Migration lymphocytaire collective – TransCoMigr
La coordination des individus à opérer des déplacements en groupes (motilité collective) a été identifiée à toutes les échelles de la vie, des colonies de bactéries aux foules humaines. Malgré la diversité des mécanismes de régulation de la motilité collective, certaines règles fondamentales semblent être partagées. Nous proposons ici de mener un projet interdisciplinaire, dans lequel nous allons explorer les principes et les mécanismes de la motilité collective dans les lymphocytes (partenaire 1), par apport d'expertise provenant de modèles bien établis: celui des bancs de poissons (partenaire 2) et des "cellules frontières" de l'ovaire de la mouche (partenaire 3). Les lymphocytes sont généralement décrits comme patrouillant l'organisme en tant que cellules totalement indépendantes. Cependant, nos données non encore publiées montrent que les lymphocytes B transformés peuvent migrer in vitro comme des entités collectives dans des gradients de chimiokines. Compte tenu de la preuve histologique de denses cohortes de lymphocytes in situ, par exemple dans les foyers inflammatoires, nous postulons que les lymphocytes peuvent coordonner leur migration au cours de l'infiltration tissulaire.

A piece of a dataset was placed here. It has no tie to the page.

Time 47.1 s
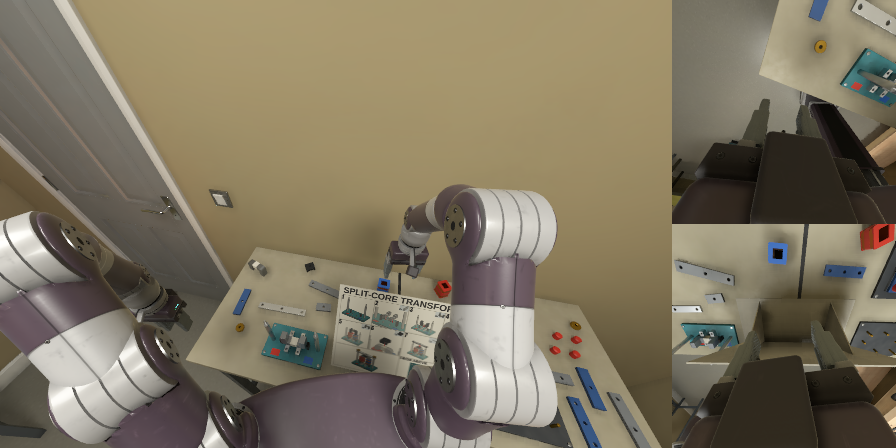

Pour dans un premier temps élucider les principes de la motilité collective dans les lymphocytes, nous allons construire un modèle informatique basé sur l'expertise acquise par le partenaire 2 dans différents modèles animaux. Des analogies étonnantes semblent être partagées entre les cohortes de lymphocytes et les bancs de poissons. Cette étude devrait définir les principales règles, les interactions entre les lymphocytes et les paramètres de mise en marche de la motilité coordonnée des lymphocytes.
Pour ensuite étudier les mécanismes moléculaires permettant aux lymphocytes de migrer comme des entités collectives, nous avons l'intention de transférer les connaissances et les outils développés par le partenaire 3 lors de l'étude de la migration des "cellules frontières" de l'ovaire de drosophile. Nous allons combiner l'utilisation de biosenseurs pour induire et contrôler l'activation des GTPases Rho dans les cohortes de lymphocytes étant donné que ces molécules agissent comme des interrupteurs dans le contrôle de la polarité cellulaire et du remodelage du cytosquelette d'actine. Pour explorer, en aval des GTPases Rho, comment la dynamique du cytosquelette d'actine régule la motilité cellulaire dans nos deux modèles, nous allons procéder à un screening parallèle visant à identifier des régulateurs d'actine jouant un rôle conservé dans la motilité collective.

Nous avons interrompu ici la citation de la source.